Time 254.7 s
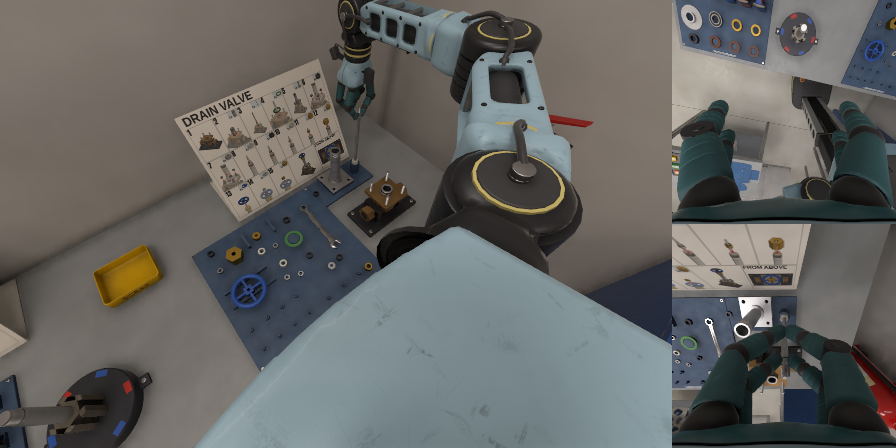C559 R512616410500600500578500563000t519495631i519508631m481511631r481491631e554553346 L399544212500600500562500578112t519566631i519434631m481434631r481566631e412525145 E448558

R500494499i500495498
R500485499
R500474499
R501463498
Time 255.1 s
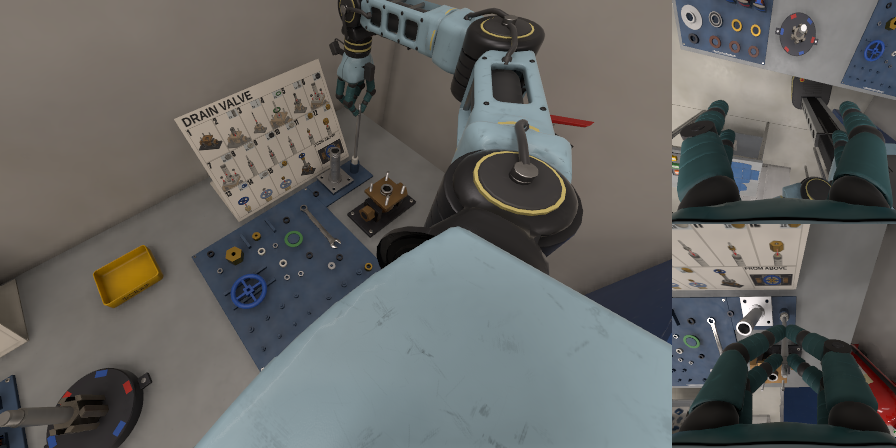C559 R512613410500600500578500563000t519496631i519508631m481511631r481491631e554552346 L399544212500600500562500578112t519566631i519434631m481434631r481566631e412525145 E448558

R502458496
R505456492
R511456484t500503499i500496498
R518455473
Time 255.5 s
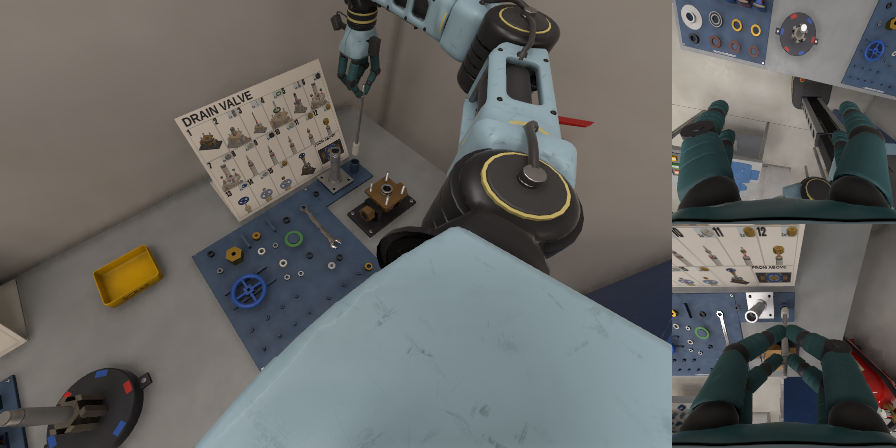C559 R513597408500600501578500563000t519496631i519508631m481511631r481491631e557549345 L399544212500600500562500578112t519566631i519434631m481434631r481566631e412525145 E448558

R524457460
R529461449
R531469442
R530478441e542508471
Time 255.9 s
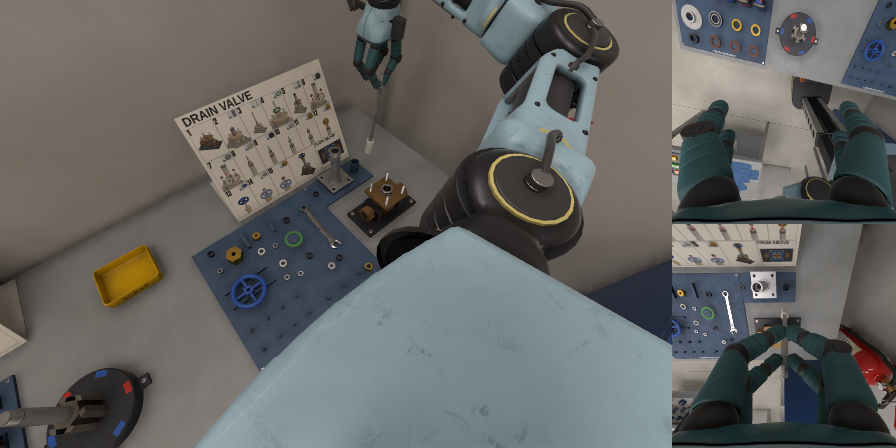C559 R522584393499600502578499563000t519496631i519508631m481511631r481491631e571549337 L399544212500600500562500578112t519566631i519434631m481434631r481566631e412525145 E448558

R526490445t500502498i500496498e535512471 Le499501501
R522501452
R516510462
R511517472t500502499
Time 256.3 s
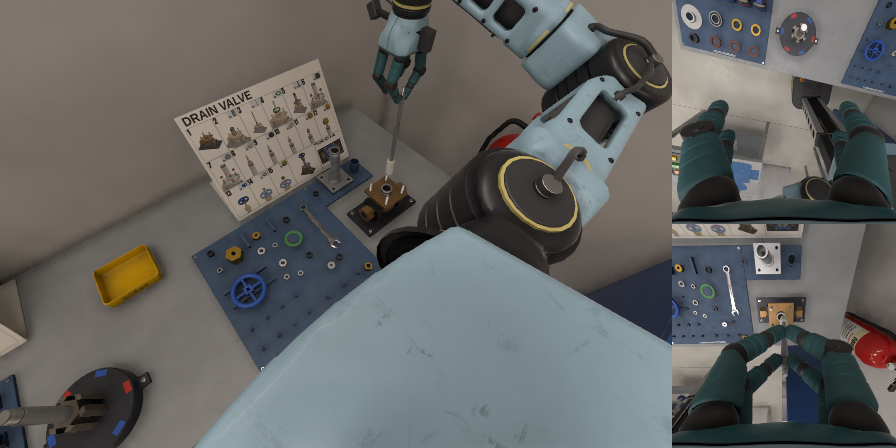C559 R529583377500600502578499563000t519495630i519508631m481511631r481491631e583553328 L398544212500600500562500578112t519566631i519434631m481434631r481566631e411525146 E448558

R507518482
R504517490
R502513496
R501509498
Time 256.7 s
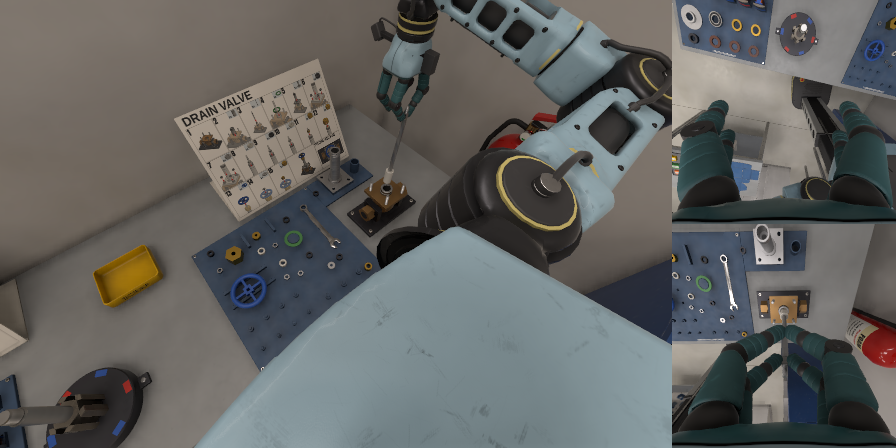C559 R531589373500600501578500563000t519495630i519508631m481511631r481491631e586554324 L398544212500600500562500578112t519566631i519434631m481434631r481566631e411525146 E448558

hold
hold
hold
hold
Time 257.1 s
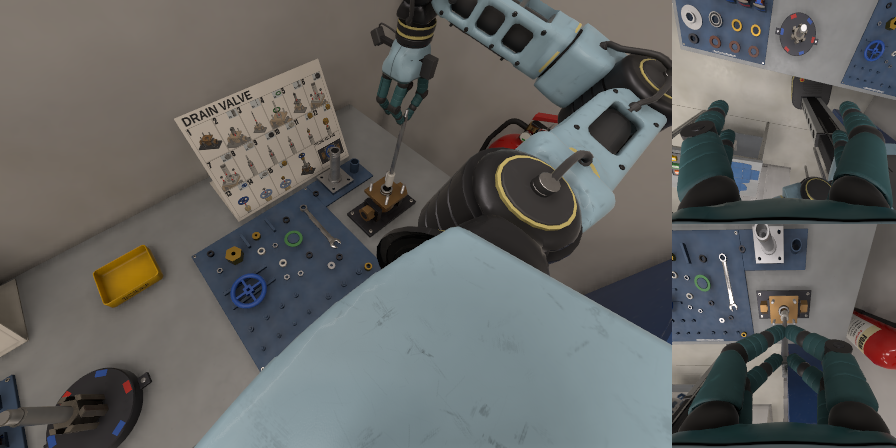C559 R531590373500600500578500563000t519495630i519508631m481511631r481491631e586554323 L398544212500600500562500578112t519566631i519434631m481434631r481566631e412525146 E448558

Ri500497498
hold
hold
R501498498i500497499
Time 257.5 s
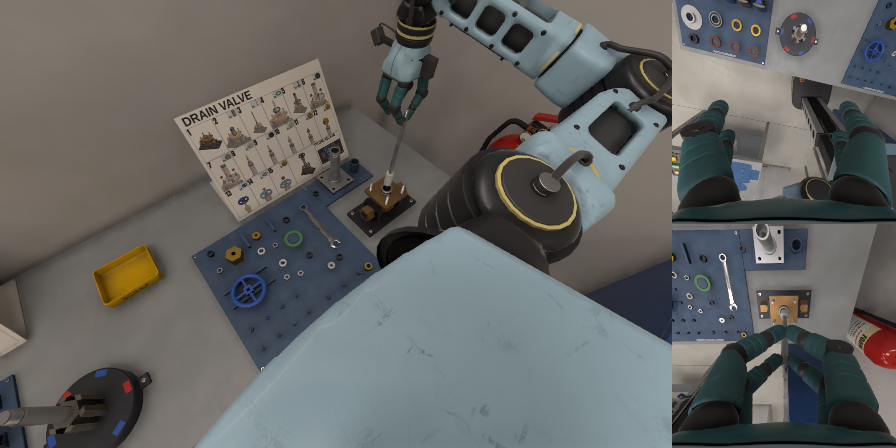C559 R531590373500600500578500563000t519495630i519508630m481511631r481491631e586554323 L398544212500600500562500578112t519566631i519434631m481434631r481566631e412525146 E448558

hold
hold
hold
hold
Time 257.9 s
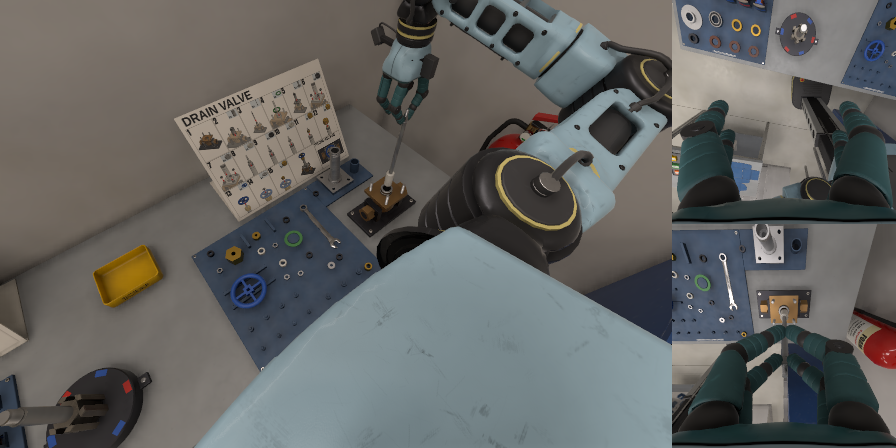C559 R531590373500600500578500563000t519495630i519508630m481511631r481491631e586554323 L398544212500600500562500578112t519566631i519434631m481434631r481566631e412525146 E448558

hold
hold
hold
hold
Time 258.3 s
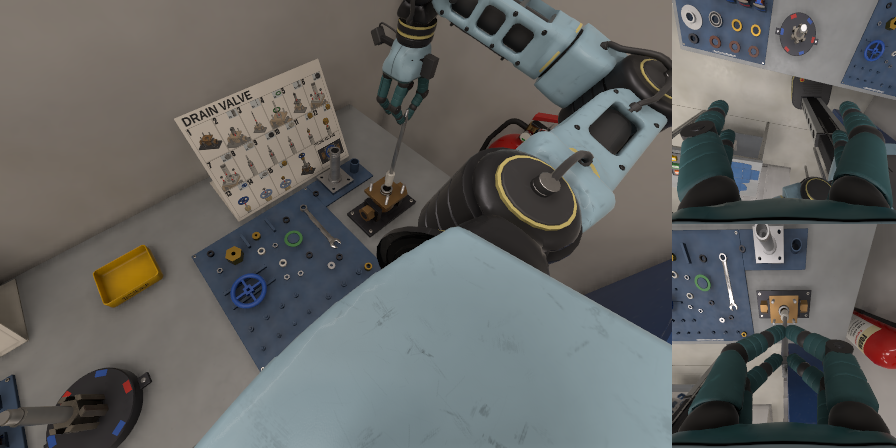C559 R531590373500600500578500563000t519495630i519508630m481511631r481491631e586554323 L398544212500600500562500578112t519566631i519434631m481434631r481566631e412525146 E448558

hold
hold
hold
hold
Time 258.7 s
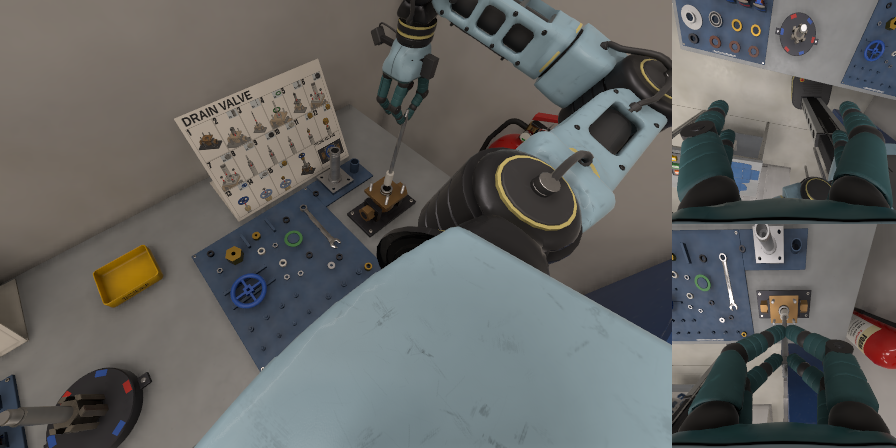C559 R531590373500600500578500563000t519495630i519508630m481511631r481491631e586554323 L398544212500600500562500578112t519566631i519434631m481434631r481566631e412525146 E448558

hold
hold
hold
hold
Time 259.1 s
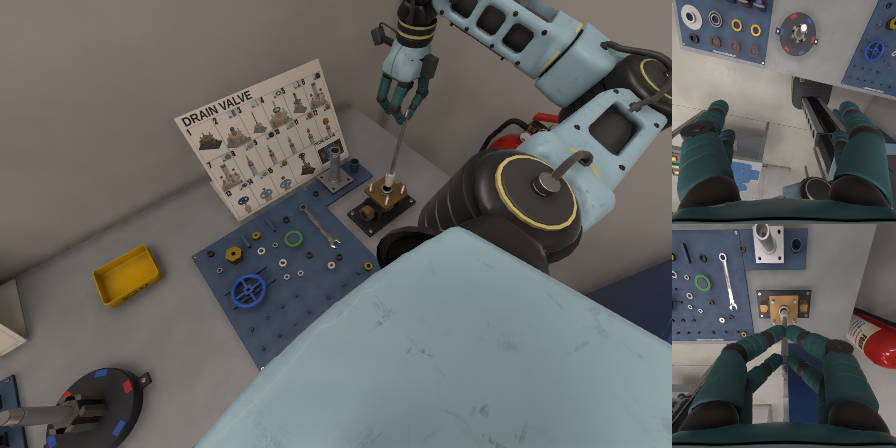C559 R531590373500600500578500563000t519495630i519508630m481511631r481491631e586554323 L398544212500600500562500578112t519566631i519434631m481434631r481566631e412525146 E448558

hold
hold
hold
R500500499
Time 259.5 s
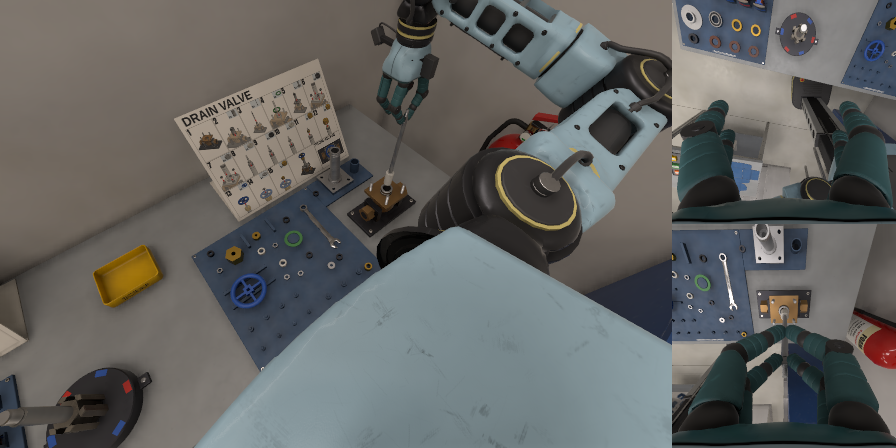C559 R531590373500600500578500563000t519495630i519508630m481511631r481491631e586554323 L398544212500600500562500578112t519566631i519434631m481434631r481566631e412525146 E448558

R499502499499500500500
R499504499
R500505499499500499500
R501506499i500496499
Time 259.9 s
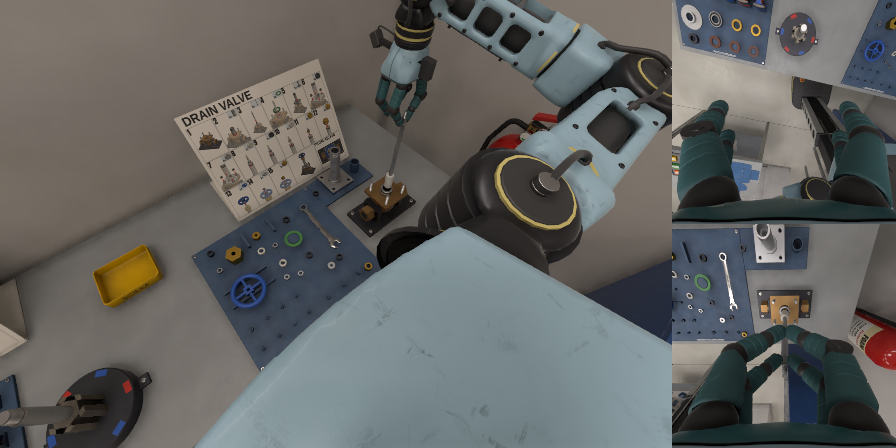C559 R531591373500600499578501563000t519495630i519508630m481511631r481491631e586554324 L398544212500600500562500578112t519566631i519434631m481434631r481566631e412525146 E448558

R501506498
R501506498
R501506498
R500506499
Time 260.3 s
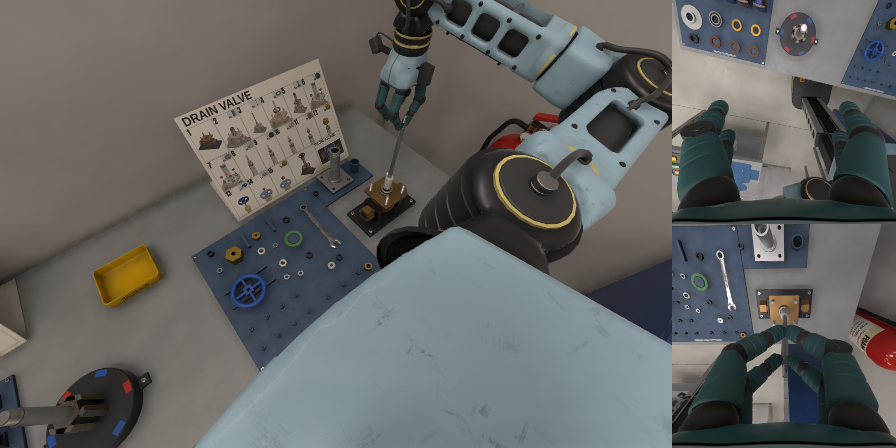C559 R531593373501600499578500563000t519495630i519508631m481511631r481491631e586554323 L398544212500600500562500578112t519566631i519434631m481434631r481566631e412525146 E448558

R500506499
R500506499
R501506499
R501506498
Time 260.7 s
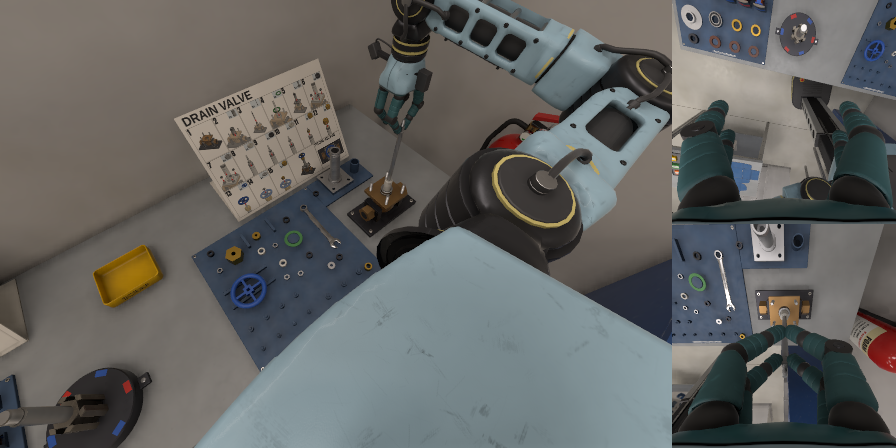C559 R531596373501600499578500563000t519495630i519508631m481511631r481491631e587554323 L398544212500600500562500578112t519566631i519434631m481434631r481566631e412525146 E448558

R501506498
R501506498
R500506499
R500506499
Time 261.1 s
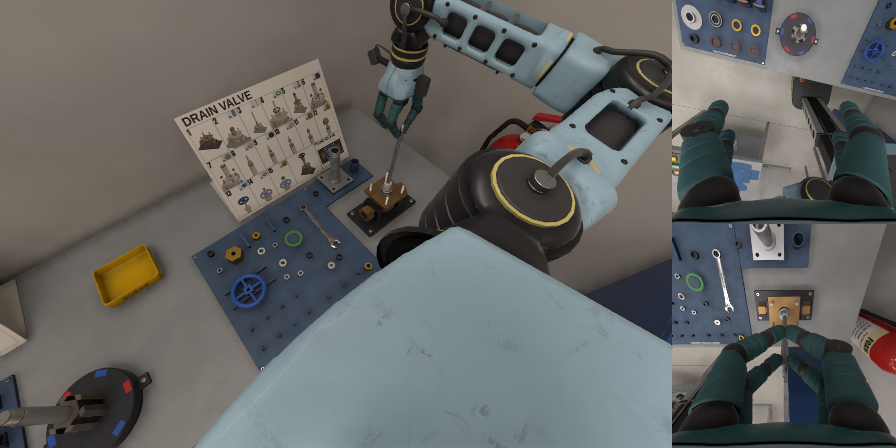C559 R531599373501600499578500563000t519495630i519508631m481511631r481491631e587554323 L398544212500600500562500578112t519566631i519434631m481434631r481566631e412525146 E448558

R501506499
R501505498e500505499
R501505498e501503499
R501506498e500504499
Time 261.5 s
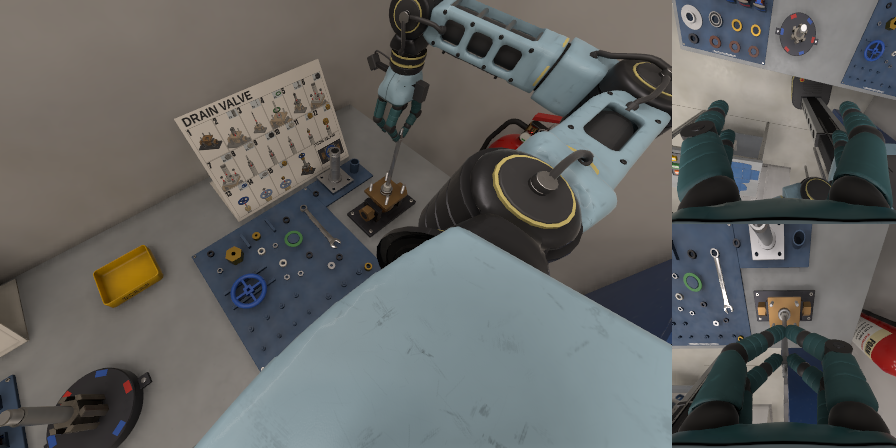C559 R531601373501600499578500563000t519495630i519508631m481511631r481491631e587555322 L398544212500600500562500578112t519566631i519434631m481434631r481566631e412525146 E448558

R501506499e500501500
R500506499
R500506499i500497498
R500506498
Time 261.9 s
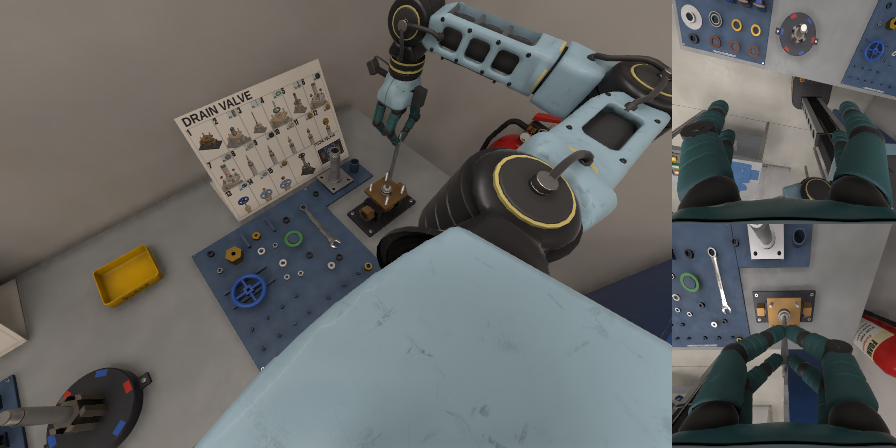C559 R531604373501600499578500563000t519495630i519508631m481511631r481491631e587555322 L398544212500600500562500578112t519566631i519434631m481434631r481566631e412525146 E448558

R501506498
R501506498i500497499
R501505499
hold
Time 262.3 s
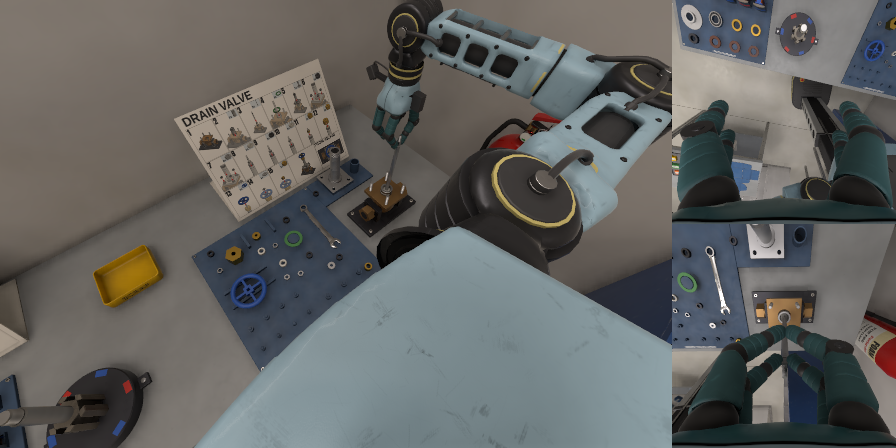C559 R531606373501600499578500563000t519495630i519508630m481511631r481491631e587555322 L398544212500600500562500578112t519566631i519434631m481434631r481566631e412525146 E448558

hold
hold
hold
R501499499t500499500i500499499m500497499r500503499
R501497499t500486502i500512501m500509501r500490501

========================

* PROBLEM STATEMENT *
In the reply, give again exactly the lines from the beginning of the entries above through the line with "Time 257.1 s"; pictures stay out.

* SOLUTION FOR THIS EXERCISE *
Time 254.7 s
C559 R512616410500600500578500563000t519495631i519508631m481511631r481491631e554553346 L399544212500600500562500578112t519566631i519434631m481434631r481566631e412525145 E448558

R500494499i500495498
R500485499
R500474499
R501463498
Time 255.1 s
C559 R512613410500600500578500563000t519496631i519508631m481511631r481491631e554552346 L399544212500600500562500578112t519566631i519434631m481434631r481566631e412525145 E448558

R502458496
R505456492
R511456484t500503499i500496498
R518455473
Time 255.5 s
C559 R513597408500600501578500563000t519496631i519508631m481511631r481491631e557549345 L399544212500600500562500578112t519566631i519434631m481434631r481566631e412525145 E448558

R524457460
R529461449
R531469442
R530478441e542508471
Time 255.9 s
C559 R522584393499600502578499563000t519496631i519508631m481511631r481491631e571549337 L399544212500600500562500578112t519566631i519434631m481434631r481566631e412525145 E448558

R526490445t500502498i500496498e535512471 Le499501501
R522501452
R516510462
R511517472t500502499
Time 256.3 s
C559 R529583377500600502578499563000t519495630i519508631m481511631r481491631e583553328 L398544212500600500562500578112t519566631i519434631m481434631r481566631e411525146 E448558

R507518482
R504517490
R502513496
R501509498
Time 256.7 s
C559 R531589373500600501578500563000t519495630i519508631m481511631r481491631e586554324 L398544212500600500562500578112t519566631i519434631m481434631r481566631e411525146 E448558

hold
hold
hold
hold
Time 257.1 s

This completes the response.